80 Montana case law has also long held that testimony in the form of medical possibility does not by itself prove a claimant's entitlement to benefits. Matthews v. State Compensation Insurance Fund, 1999 MT 225, 15-17; Caekaert v. State Compensation Mutual Insurance Fund, 268 Mont. 105, 114, 885 P.2d 495, 501 (1994); Kramer v. EBI Companies, 265 Mont. 525, 533, 878 P.2d 266, 270 (1994) ("Mere medical possibility without supporting evidence is insufficient to establish compensability.").

81 In this case I am affirmatively persuaded that claimant's tumor was not caused or accelerated by the blow to her head occurring at Wal-Mart during December 1998. Therefore, respondent is not liable for medical bills or compensation benefits related to the tumor and subsequent surgery.

82 In her post-hearing brief, claimant cites several cases from other states for the proposition that cancer, including a brain tumor, is compensable if a workplace injury caused, accelerated, or aggravated a tumor. See, e.g., Reynolds Metals Co. v. Industrial Commission of Arizona, 98 Ariz. 97, 402 P.2d 414 (1965); United Electric Co. v. Myers, 134 So.2d 7 (Fla. 1961); Kling v. Central Lumbar & Millwork Co., 3 N.J. 151, 65 A.2d 772 (1949); Calabretta v. Lanorith, 90 App.Div.2d 608, 456 N.Y.S.2d 175 (1982); and additional cases noted in Petitioner's Brief in Support of Benefits at pages 16-18. Each of these decisions, of course, turns upon its own facts and medical testimony. As noted, on the record presented, and given current medical knowledge, I am not persuaded claimant's brain tumor was caused, accelerated, or aggravated by her work accident. I note that the most recent decision cited by claimant was decided in 1982, with the other decisions falling within the years 1939 through 1967. None of these decisions reflect current medical knowledge.

83 The questions presented for trial were whether claimant's tumor was related to her industrial accident and whether she is entitled to temporary total disability on account of the tumor. I have found adversely to her on those issues. However, since the issue was not presented, I do not determine whether she is entitled compensation benefits on account of her closed head injury, including the partial complex seizure disorder Dr. Schimpff believed to exist. Moreover, the evidence presented does not provide good guidance for determining whether absent the tumor she would be disabled.

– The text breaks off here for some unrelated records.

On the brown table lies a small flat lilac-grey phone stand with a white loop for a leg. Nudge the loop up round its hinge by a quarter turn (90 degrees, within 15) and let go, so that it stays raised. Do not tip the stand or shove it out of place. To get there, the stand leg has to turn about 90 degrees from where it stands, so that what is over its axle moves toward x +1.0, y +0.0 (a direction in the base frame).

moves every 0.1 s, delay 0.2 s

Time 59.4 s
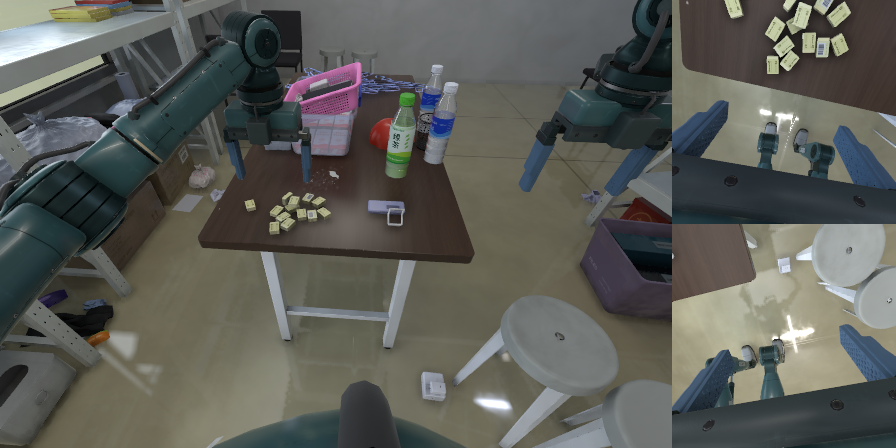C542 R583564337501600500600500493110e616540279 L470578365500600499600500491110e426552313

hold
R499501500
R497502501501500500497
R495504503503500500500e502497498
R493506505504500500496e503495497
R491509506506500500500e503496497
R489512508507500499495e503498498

84 Claimant's brain tumor was not caused or aggravated by her industrial accident. She is not entitled to medical or disability benefits on account of the tumor.

85 Claimant is not entitled to costs or attorneys fees.

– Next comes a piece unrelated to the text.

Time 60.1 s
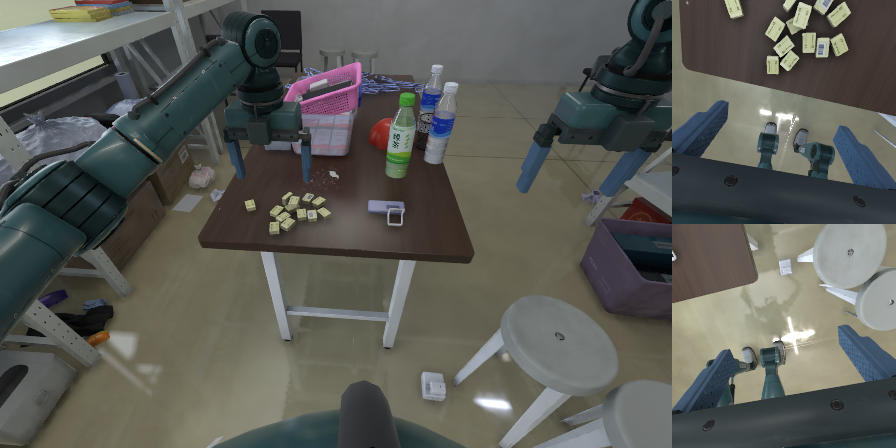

86 Any party to this dispute may have 20 days in which to request a rehearing from these Findings of Fact, Conclusions of Law and Judgment.

87 This JUDGMENT is certified as final for purposes of appeal pursuant to ARM 24.5.348.

DATED in Helena, Montana, this 20th day of August, 2001.


/s/ Mike McCarter

c: Mr. Garry D. Seaman
Mr. Donald R. Herndon
Submitted: March 2, 2001

1. The parties have not submitted evidence regarding acceptance of the claim, however, the Court infers that the claim was accepted from Uncontested Facts 1 and 2 in the Pretrial Order, which state that claimant was injured in the course and scope of her employment and that her employer was insured by Insurance of Pennsylvania. In addition, the petitioner's second listed issue, to which there is no objection by respondent, is whether claimant is entitled to "reinstatement" of temporary total disability benefits. (Pretrial Order at 2.)